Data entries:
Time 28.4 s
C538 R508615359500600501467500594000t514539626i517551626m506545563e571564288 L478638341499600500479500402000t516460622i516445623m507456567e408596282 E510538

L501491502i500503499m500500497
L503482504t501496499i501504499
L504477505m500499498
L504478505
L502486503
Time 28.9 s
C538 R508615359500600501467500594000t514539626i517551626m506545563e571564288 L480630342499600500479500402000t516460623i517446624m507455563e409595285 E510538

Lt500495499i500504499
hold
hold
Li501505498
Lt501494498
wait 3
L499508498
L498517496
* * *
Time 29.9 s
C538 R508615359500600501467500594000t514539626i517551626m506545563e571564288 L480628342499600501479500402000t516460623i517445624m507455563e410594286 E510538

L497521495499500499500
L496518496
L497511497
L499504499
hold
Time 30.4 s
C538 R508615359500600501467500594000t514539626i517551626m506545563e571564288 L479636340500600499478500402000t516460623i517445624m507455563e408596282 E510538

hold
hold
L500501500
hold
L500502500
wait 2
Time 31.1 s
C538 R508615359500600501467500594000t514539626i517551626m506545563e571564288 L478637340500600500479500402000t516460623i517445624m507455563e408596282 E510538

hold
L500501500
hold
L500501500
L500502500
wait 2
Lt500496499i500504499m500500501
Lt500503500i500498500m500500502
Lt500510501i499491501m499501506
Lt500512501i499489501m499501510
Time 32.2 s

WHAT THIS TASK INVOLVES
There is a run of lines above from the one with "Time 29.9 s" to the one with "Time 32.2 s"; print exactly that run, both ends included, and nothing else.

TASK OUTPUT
Time 29.9 s
C538 R508615359500600501467500594000t514539626i517551626m506545563e571564288 L480628342499600501479500402000t516460623i517445624m507455563e410594286 E510538

L497521495499500499500
L496518496
L497511497
L499504499
hold
Time 30.4 s
C538 R508615359500600501467500594000t514539626i517551626m506545563e571564288 L479636340500600499478500402000t516460623i517445624m507455563e408596282 E510538

hold
hold
L500501500
hold
L500502500
wait 2
Time 31.1 s
C538 R508615359500600501467500594000t514539626i517551626m506545563e571564288 L478637340500600500479500402000t516460623i517445624m507455563e408596282 E510538

hold
L500501500
hold
L500501500
L500502500
wait 2
Lt500496499i500504499m500500501
Lt500503500i500498500m500500502
Lt500510501i499491501m499501506
Lt500512501i499489501m499501510
Time 32.2 s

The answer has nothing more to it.